What an indictment of our profession and testament to the demotivating impact of the DfE’s increasingly remote ministerial team and their over-eager acolytes.
Me - I just retreat into the things that matter in school each day, ignore the rubbish, and remind myself, as Wiliam and Black taught us in ‘The Black Box’, that:
‘Standards are raised ONLY by changes which are put into direct effect by teachers and pupils in classrooms’
Of course - it’s the classroom that matters, and all the other stuff is a mere political sideshow.
I am pleased to note that many others feel similarly dismissive of DfE wacky wheezes and sham reports from Ofqual.
Here, for example, is a message received today which exemplifies that feisty spirit.
It’s intended as a direct response to Ofqual’s woeful £150K cut-and-paste report into the GCSE English fiasco, and it was first posted on the BBC website:
I’m sorry that it has taken so long to respond to this but much of my time has been spent helping students to revise and prepare for exams that they shouldn’t have to re-sit and then catching up with all of my other work that fell behind as a result. This was done for the students. Neither I nor my school will benefit in any way from helping these students re-sit. But we did it because we care.
On the whole, teachers are a selfless sort who do the job because they want to help young people achieve and go on to make valuable contributions to society. More than anything else we feel for the plight of those students who were unfortunate enough to take their GCSE English exams this June. However, something needs to be said about the effect that this is having on the profession. I am far from alone in feeling denigrated by Ofqual and this government. We feel that Gove has no respect for this profession and is seeking to bully us through his Ofqual cronies. Teachers are being made to feel worthless.

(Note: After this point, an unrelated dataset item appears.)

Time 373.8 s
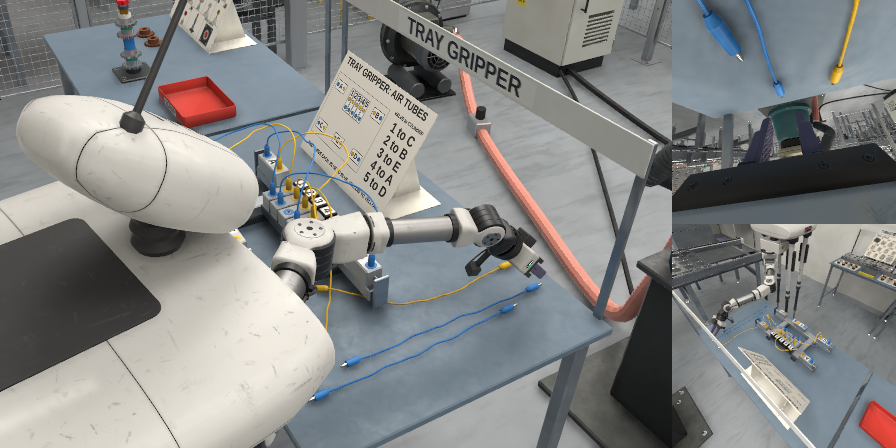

In our report from AQA we were told ‘The centre is to be congratulated on the efficient dispatch of controlled assessment marks and folders. All paperwork was completed in exemplary fashion and the folders presented in a secure manner…. In all three components the centre’s annotations and summative comments greatly facilitated the moderation process and made it clear how the final marks had been reached. The centre’s assessments were deemed to be very accurate… The centre is to be congratulated on a successful submission.’
Despite this, our results fell by 14% as a direct result of the grade boundaries changing and, to add insult to injury, we are now due to be inspected by the DfE who are clearly coming in with an agenda - to prove that the change in grade boundaries are justified and that schools should be chastised even further.

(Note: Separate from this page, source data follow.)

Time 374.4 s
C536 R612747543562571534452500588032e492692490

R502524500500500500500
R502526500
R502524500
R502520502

Ofqual claim that the pressure put on English teachers has forced us to cheat. Is it inconceivable that this pressure has caused English teachers to strive, year after year, to ensure that their teaching improves? That the students’ learning improves? In short - that results improve?
In trying to fling the blame away from herself, Glenys Stacey has tried to throw it at thousands of English teachers across the country. When this failed she tried to spread the muck even further by blaming moderators and yet the exam boards seem to be content to remain quiet, bend over and take it all.
Even if the problem did lay with the controlled assessments, why not just moderate the schools that had been over ambitious? And if this was too difficult to achieve logistically (although I fail to see why) why raise the grade boundaries on the exam and not the CA? Why deliberately target the C-D borderline on the foundation paper (which affects people from working class, disaffected backgrounds more than anyone else)?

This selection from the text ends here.